If you’ve spent your whole life convinced you’re not photogenic, you’re probably approaching your wedding with at least a little bit of dread around the photos. Maybe you’ve never liked how you look in pictures. Maybe you freeze up the second a camera comes out. Maybe you’ve already told your partner “I just hate having my photo taken” and hoped they’d somehow fix it by picking the right photographer.
Here’s something I want to let you know: pretty much every single couple I work with feels like this!
This is a huge reason why I offer engagement sessions before the wedding day. It’s less about getting practice photos and more about us spending time together so that by the time your wedding comes around, I already know how you two move, what makes you laugh, and what you look like when you forget I’m there.
Most people who hate having their photo taken don’t actually hate the camera. They hate feeling watched, directed, and put on display. They hate being told to stand somewhere and smile while someone points a lens at their face and the whole moment feels completely artificial.
A lot of that comes from how the session is being run, not from anything wrong with you.
When a photographer is working off a rigid list of poses and prompts, you can feel it. The session has a stop-and-start energy. You get placed, adjusted, repositioned. You’re asked to do something that doesn’t feel natural to your body or your relationship. And instead of feeling like yourself, you feel like a prop.
That’s not a you problem. That’s a process problem.
The sessions that produce photos couples can feel, the ones where you look at them and think “that’s actually us” almost never come from a perfectly executed pose. They come from a photographer who was paying close attention to you as a person and knows that the moments in-between the poses are where the real stuff lives.
Before we ever shoot, I spend real time getting to know my couples. I have them create a date night on the couch and answer a questionnaire on video, which sounds a little strange but is genuinely so helpful to the process. This is why: watching how two people talk to each other, interrupt each other, make each other laugh, and look at each other tells me everything I need to know. I’m not just learning facts about them. I’m learning their dynamic.
And then when we’re actually together, I’m paying attention. How do you hold each other when you’re nervous? What makes you actually laugh versus politely smile? What does it look like when you forget the camera is there for a second? How do your bodies move in unison with each other naturally?
That’s exactly where I find the photos that feel truly representative of you.

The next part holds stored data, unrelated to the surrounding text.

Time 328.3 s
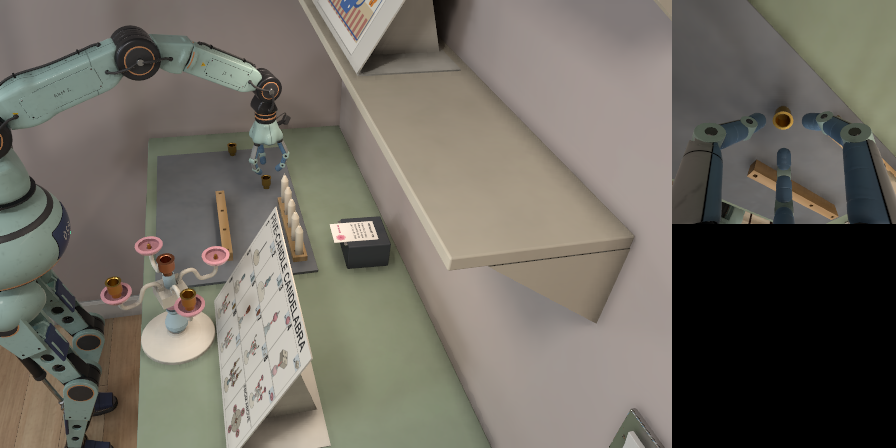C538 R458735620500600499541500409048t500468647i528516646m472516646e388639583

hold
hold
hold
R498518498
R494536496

The goal is never to produce a version of you that looks good on camera. The goal is to document the version of you that already exists; the one your partner fell in love with, the one your friends recognize, the one that’s comfortable and present and not thinking too hard about what to do with your hands.
I’m not a fan of working with models. I know that every couple is completely different. While one couple is outgoing and loud, another is more reserved and intimate. Because of that, I encourage every couple to let go of any expectations because anything you see online does not represent you. You just have to show up as yourself, and it’s my job to pay close enough attention that I actually capture that.
If you’ve always hated having your photo taken, it might just mean you’ve never had a photographer who was paying attention to the right things. That’s what I’m here for.
What if I’m really awkward in front of a camera? Most people feel awkward in front of a camera. It’s completely normal! The difference between awkward photos and natural ones usually comes down to how the session is being run. When you’re being guided by someone who’s paying attention to you specifically rather than running through a generic list of poses, that awkwardness tends to dissolve pretty quickly.
Do I need to practice posing before my engagement session? Nope. I actually would rather you didn’t! Practiced poses tend to look…well…practiced. Like a smile that doesn’t reach the eyes. The best thing you can do is just show up and let me observe how you two actually move and interact together.
What if I don’t know what to do with my hands? That’s one of the most common things couples worry about and it almost never matters as much as you think. I’ll give you gentle direction when you need it, but most of the time the goal is to get you doing something like walking, talking, and moving so your hands have somewhere natural to be anyway.
What if I’ve hated every photo ever taken of me? Talk to me about it! Sometimes it’s about lighting, sometimes it’s about angles, sometimes it’s about the dynamic of the session itself. I want to know what specifically has felt off in the past so I can make sure your experience feels different.
How do I find a photographer who will make me feel comfortable? Look for someone who asks questions about you before talking about packages. Look for galleries where the couples look like real people having real emotions, not just people who are very good at being photographed. And pay attention to how the photographer talks about their couples. Are they talking about their own artistic vision, or are they talking about the people in front of them?